A few months ago, I was having a conversation with a vendor executive about the challenges EMR companies face. He said that in his mind, the big differentiator won’t be interfaces or even key features, but the extent to which the vendor has hooked up with key outside services.
According to this man — whose story, to be honest, I haven’t been able to verify — it can three months or more to link up with big laboratory providers like LabCorp or Quest. Partnering with payors is another nightmare, even for vendors that run a practice management system already handling billing issues. And what about synching up with radiology information systems
Now, don’t get me wrong: Service providers are getting wise to this problem. LabCorp, for example, now boasts about its EDI interface and touts its connections with 300+ EMR, practice management and laboratory information service vendors. It also offers eLabCorp, a Web-based solution for test ordering and test result retrieval.
Private software vendors are also in the mix. For example, I stumbled across one vendor offering bundles that connecting physicians, payors and radiology information systems.

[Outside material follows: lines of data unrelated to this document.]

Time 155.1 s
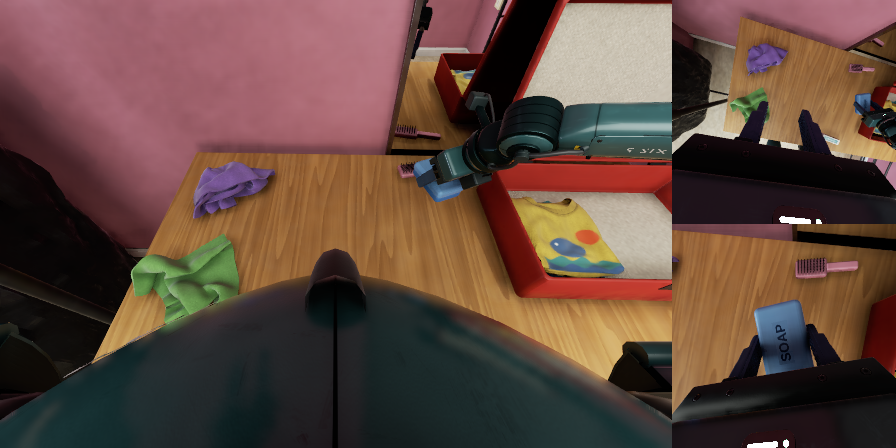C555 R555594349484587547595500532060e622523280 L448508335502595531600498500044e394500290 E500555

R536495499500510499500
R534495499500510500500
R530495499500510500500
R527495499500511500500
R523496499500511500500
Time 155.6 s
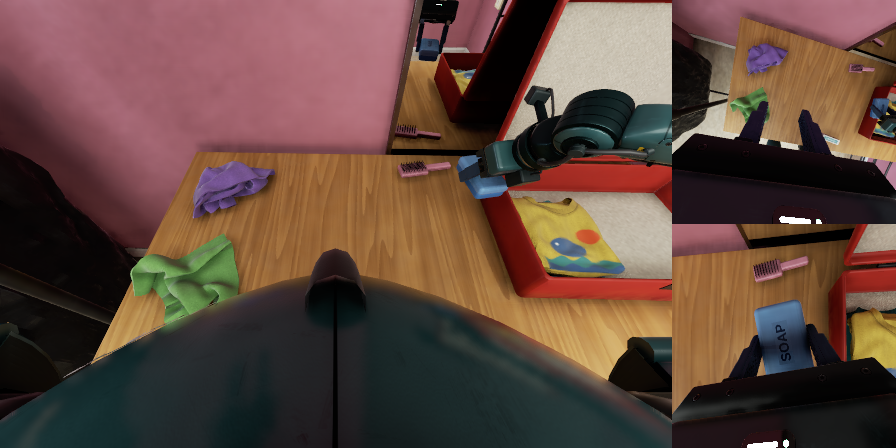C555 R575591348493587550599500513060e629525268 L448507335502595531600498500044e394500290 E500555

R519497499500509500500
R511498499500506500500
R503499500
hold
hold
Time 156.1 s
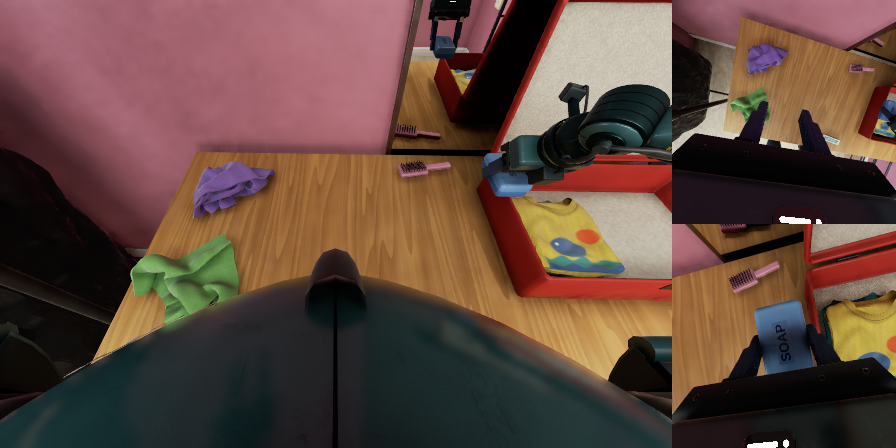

But most of the interface development seems to be ad-hoc, with the costs borne by the healthcare provider rather than the EMR vendor. And it’s a costly problem.

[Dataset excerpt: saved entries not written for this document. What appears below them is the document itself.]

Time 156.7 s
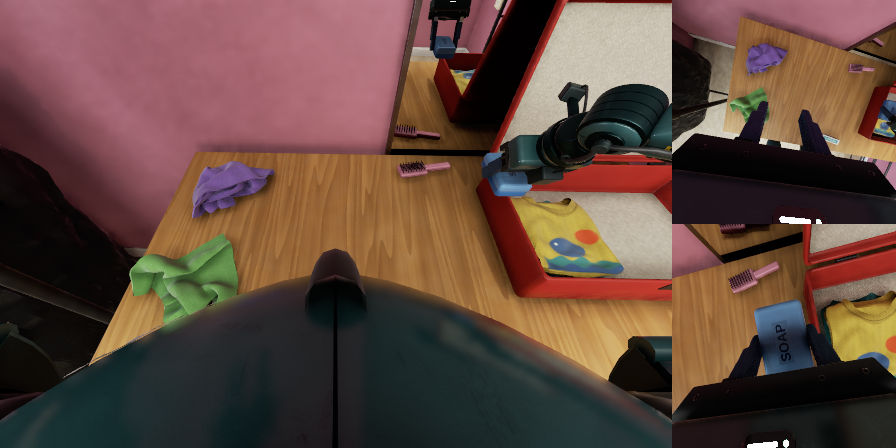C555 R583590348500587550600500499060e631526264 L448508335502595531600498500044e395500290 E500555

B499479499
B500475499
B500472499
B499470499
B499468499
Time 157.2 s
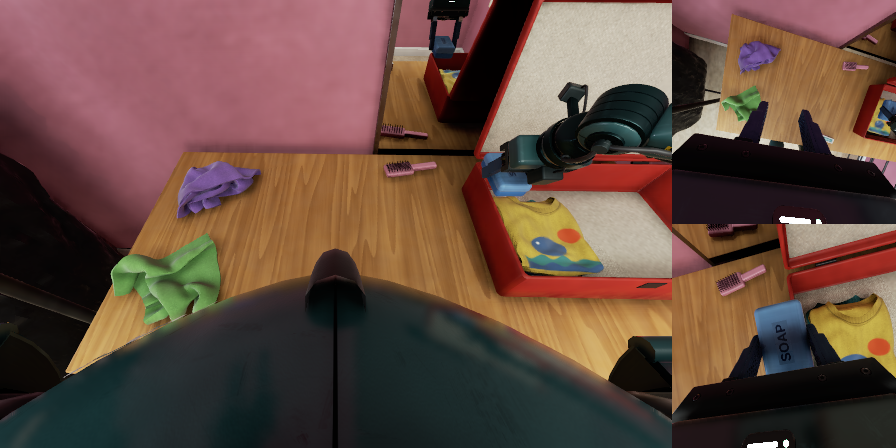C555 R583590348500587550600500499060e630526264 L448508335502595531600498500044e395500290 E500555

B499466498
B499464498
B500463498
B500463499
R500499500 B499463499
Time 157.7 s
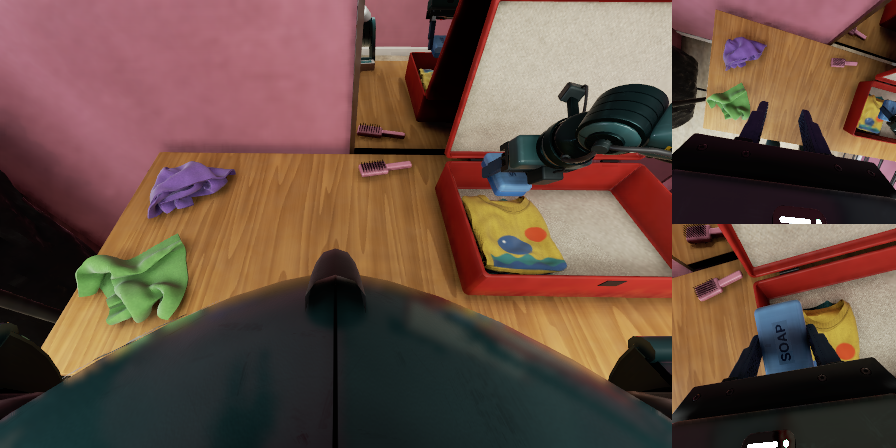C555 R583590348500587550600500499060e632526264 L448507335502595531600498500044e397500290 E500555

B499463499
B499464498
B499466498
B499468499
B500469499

As things stand, after all, creating flexible, functional interfaces between EMRs and key service providers is still largely a job for specialized experts, and they don’t come cheap. (As readers know, it’s not that your crack IT team can’t build the interfaces on its own, but where will staffers find the time?)
However, my guess is that as IT users get their bearings, they’ll demand a better range of connected partners from EMR vendors. Rating how connected vendors are to labs, payors and other transaction partners is likely to rise close to the top of RFPs and internal checklists.
Ultimately, even high-end EMR systems will begin to look similar as the hospital industry standardizes on Meaningful Use-driven features and functions. (You’d think a multi-million dollar system would have a unique footprint, but let’s face it, anything can get commoditized.)
Soon, to get hospital business, they’ll have to offer options which directly improve operations or generate profits. And it’s not a moment too soon.